Accordingly, by forming the bank, accurate etching can be
performed.
[0043] A second exemplary embodiment is shown in FIG. 2. In the
above method, the liquid repelling bank 12 is formed on a surface
of the member to be processed 10, however, a method, in which a
boundary of a coating region of the coating liquid 14 is controlled
without forming the bank 12, may be used. In this method, by
controlling the lyophilic properties on a surface of the member to
be processed 10, the coated coating liquid 14 is enhanced in the
fixing properties. For instance, after a mask is superposed on a
surface of the member to be processed 10, the UV light is
irradiated thereon, thus a range that is lyophilic can be formed.
In the mask, a body is made of a transparent glass substrate, and
on a portion corresponding to other than a pattern formation range
of the member to be processed 10, a light shielding film made of
chromium metal or the like is formed. Accordingly, when the UV
light is irradiated on the member to be processed 10 that is
covered by the mask, the UV light is irradiated only on a portion
where the light shielding film is not present. Thereby, the
patterned range of the member to be processed 10 is rendered
lyophilic, accordingly, the coating liquid 14 can be easily
introduced. Thus, a boundary of a region where the coating liquid
14 is coated can be controlled. In addition, other than the UV
light, when plasma treatment or the like is applied, the similar
effects can be attained.
[0044] As mentioned above, when the bank 12 is formed on a surface
of the member to be processed 10 and thereby the pattern formation
is applied, the etching high in the accuracy of the pattern shape
can be performed. That is, while in the etching according to the
related art method, when the member to be processed 10 is a SiO
substrate, a minimum pattern width is substantially 20 .mu.m,
however, in the etching according to the exemplary embodiment, a
minimum pattern width of 10 .mu.m can be formed. Accordingly, finer
device design can be performed.
[0045] As mentioned above, the bank 12 that controls the boundary
where the coating liquid 14 is coated is formed, the coating liquid
14 is discharged and coated, and thereby the member to be processed
10 is etched. According to the exemplary embodiment, in order to
coat the coating liquid 14 in a predetermined pattern formation
range, a liquid discharge head 16 is used as a liquid discharge
device.
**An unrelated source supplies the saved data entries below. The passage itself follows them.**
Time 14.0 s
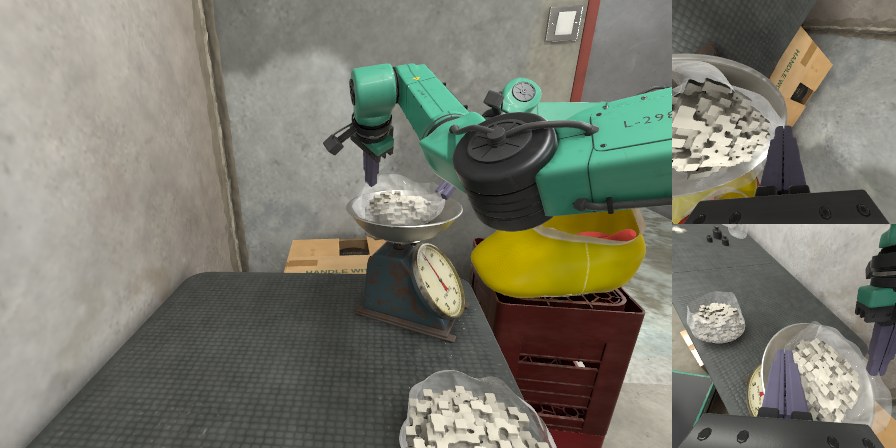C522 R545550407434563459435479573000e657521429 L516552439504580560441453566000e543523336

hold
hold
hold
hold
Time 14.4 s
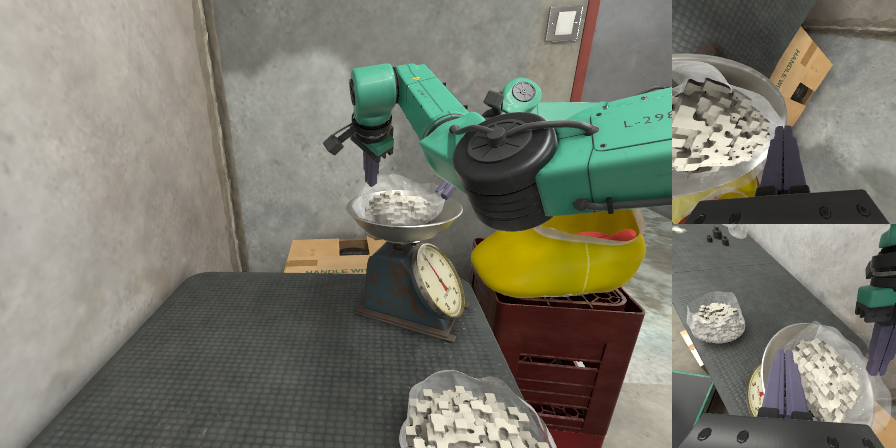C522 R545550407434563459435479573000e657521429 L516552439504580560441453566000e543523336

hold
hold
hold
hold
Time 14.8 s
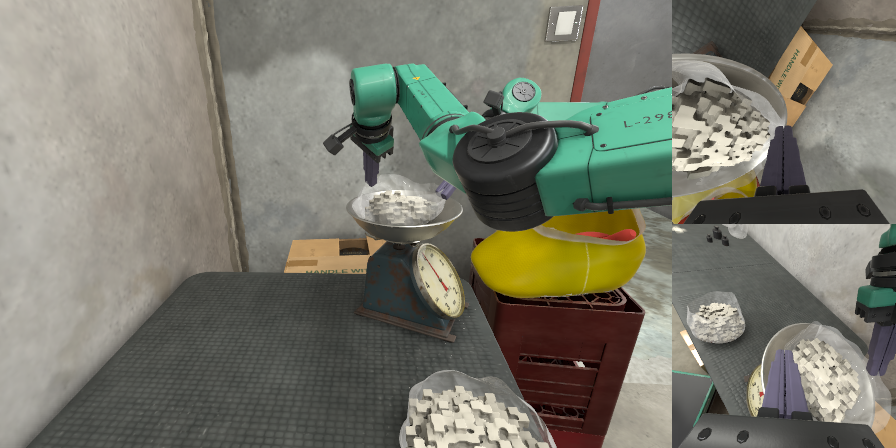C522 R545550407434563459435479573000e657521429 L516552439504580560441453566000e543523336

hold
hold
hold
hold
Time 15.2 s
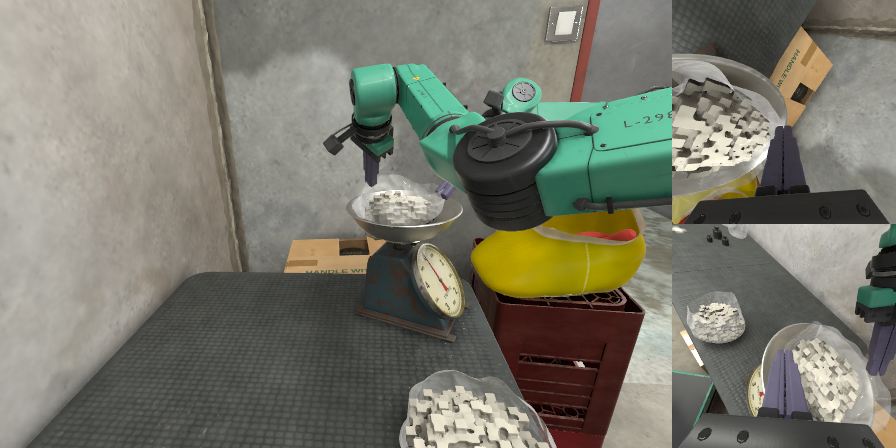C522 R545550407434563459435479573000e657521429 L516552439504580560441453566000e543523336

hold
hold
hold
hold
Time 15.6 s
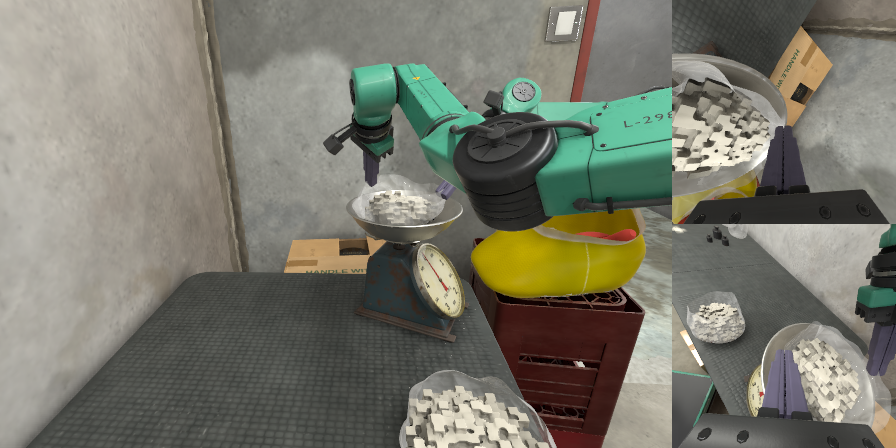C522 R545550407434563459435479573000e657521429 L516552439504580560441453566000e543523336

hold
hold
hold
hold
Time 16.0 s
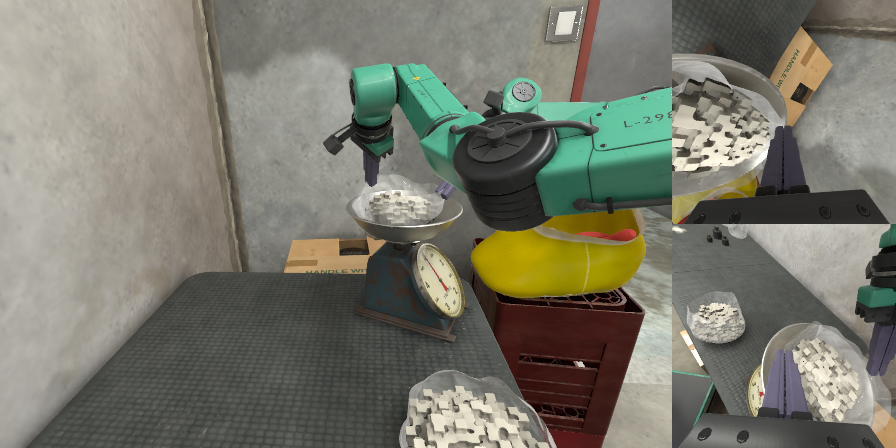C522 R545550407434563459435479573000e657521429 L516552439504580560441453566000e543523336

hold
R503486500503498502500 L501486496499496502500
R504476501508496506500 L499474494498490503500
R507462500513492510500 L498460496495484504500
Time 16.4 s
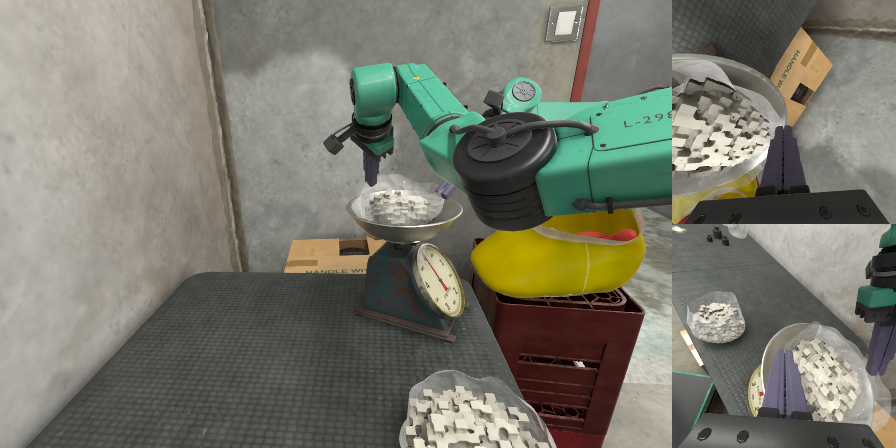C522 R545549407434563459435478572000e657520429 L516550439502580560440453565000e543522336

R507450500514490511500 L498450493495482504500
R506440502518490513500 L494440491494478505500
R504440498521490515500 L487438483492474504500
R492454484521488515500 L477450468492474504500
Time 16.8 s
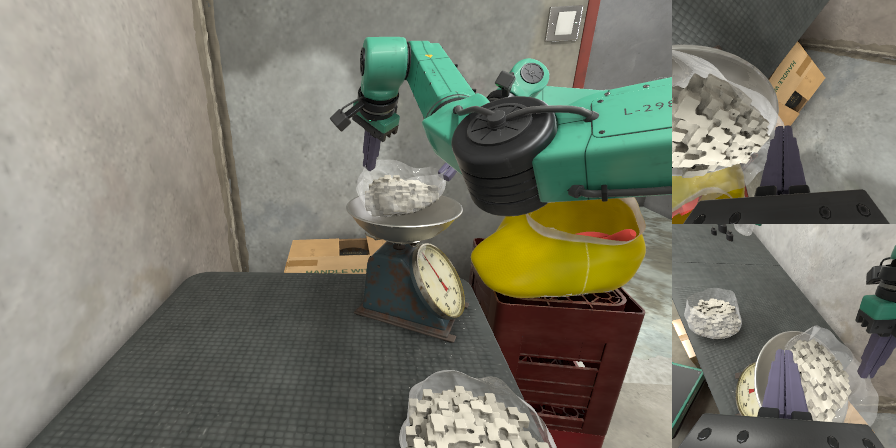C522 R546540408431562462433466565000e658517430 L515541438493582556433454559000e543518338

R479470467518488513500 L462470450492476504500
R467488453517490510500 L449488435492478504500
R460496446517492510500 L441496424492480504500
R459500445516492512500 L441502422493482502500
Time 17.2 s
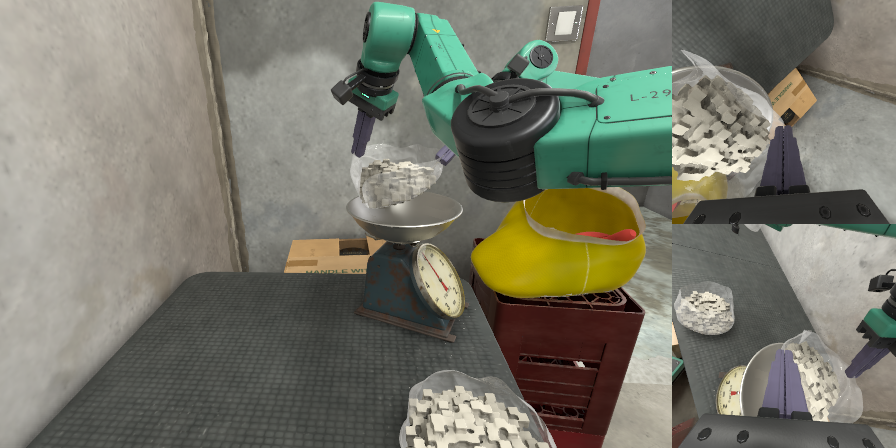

This is because when the liquid discharge head 16 is used
as coating apparatus, the coating liquid 14 can be coated only on
the etching portion 18. Accordingly, since there is no need of
coating the coating liquid 14 on an entire surface of the member to
be processed 10, the coating liquid 14 can be effectively saved.
Furthermore, since the bank 12 may be formed only in the
surroundings of a range where the coating liquid 14 is coated by
use of the liquid discharge head 16, the bank 12 can be formed in a
minimum range. Accordingly, the cost can be effectively reduced. In
addition, in the discharge nozzle 24 of the discharge head 16, the
surroundings of a nozzle opening portion is processed with a member
having the liquid repelling properties and the solution resistance.
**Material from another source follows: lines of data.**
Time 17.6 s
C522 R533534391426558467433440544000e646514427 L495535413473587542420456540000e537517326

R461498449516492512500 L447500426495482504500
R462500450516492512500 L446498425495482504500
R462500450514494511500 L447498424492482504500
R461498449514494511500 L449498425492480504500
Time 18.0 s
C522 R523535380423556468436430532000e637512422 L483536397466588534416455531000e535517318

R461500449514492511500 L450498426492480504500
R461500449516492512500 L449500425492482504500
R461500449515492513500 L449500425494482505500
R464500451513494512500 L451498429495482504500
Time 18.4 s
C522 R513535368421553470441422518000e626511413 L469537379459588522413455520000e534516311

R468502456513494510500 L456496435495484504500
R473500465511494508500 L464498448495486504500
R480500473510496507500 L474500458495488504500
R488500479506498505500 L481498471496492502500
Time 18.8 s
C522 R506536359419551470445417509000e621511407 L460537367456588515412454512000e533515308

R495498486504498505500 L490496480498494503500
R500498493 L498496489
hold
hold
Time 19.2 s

That is, when the nozzle opening portion is formed with, for
instance, fluororesin or the like, the etching liquid and the
coating liquid 14, such as pure water, are inhibited from adhering.
Furthermore, it is preferable that a flow path of the etching
liquid, such as a nozzle interior of the liquid discharge head, is
rendered liquid resistant by treatment.
[0046] In the exemplary embodiment, as mentioned above, the coating
liquid 14 is coated by use of the liquid discharge head 16. By
controlling a discharge amount of the coating liquid 14 at the
liquid discharge head 16, an etching depth of the member to be
processed 10 in the same type of material can be altered. In FIG.
3, an explanatory schematic of the etching depth alteration
according to the first exemplary embodiment is shown.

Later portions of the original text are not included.